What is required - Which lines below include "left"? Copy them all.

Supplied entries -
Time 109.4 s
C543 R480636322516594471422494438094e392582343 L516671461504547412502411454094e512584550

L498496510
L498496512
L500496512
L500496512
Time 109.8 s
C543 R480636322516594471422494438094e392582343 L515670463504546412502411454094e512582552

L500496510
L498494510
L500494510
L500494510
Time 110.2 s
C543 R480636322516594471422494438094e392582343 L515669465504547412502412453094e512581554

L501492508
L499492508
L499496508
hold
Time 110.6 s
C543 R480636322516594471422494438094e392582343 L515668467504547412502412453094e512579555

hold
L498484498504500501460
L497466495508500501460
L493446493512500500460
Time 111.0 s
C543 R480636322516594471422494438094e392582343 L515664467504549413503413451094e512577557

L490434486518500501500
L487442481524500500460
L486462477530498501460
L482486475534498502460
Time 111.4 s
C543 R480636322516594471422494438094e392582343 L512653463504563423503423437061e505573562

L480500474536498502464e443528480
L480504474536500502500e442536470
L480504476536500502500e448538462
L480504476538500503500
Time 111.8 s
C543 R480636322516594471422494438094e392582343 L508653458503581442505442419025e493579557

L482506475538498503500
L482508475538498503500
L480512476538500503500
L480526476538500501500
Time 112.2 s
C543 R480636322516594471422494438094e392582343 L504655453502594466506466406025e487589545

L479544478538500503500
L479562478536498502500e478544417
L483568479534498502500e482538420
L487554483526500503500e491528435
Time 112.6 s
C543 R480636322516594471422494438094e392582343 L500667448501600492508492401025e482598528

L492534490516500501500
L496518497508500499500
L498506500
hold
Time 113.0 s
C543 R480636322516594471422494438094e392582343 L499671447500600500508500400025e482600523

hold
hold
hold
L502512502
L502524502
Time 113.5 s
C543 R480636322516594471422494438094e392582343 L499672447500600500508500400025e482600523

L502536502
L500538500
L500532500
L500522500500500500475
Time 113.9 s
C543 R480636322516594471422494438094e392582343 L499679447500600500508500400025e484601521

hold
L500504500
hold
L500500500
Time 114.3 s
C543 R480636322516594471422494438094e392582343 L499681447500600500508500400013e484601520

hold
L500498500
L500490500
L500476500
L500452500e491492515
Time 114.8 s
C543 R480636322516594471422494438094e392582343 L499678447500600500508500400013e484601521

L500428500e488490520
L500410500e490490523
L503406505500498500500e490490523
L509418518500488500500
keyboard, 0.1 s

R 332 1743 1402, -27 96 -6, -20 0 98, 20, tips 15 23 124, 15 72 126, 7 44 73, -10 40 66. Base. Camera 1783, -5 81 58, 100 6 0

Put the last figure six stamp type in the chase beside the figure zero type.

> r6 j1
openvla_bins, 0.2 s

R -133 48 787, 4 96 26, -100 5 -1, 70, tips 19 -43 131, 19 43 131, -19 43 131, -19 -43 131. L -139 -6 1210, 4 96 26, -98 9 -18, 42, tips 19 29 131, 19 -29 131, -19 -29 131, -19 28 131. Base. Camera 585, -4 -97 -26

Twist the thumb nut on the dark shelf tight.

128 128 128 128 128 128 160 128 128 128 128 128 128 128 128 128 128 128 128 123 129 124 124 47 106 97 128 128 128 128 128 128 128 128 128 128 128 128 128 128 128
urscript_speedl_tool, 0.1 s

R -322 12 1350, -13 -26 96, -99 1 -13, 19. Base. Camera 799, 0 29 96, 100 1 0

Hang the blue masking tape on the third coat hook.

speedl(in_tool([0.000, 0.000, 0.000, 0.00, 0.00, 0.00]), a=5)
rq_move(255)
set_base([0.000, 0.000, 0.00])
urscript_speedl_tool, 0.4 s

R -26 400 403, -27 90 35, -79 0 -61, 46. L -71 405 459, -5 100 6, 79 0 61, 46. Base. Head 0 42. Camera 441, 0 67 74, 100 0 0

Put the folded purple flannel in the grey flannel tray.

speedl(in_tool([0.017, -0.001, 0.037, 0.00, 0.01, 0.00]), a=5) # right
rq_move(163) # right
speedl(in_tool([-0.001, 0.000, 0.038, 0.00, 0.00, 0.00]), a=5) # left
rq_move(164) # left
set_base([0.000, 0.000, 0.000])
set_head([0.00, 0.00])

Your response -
speedl(in_tool([-0.001, 0.000, 0.038, 0.00, 0.00, 0.00]), a=5) # left
rq_move(164) # left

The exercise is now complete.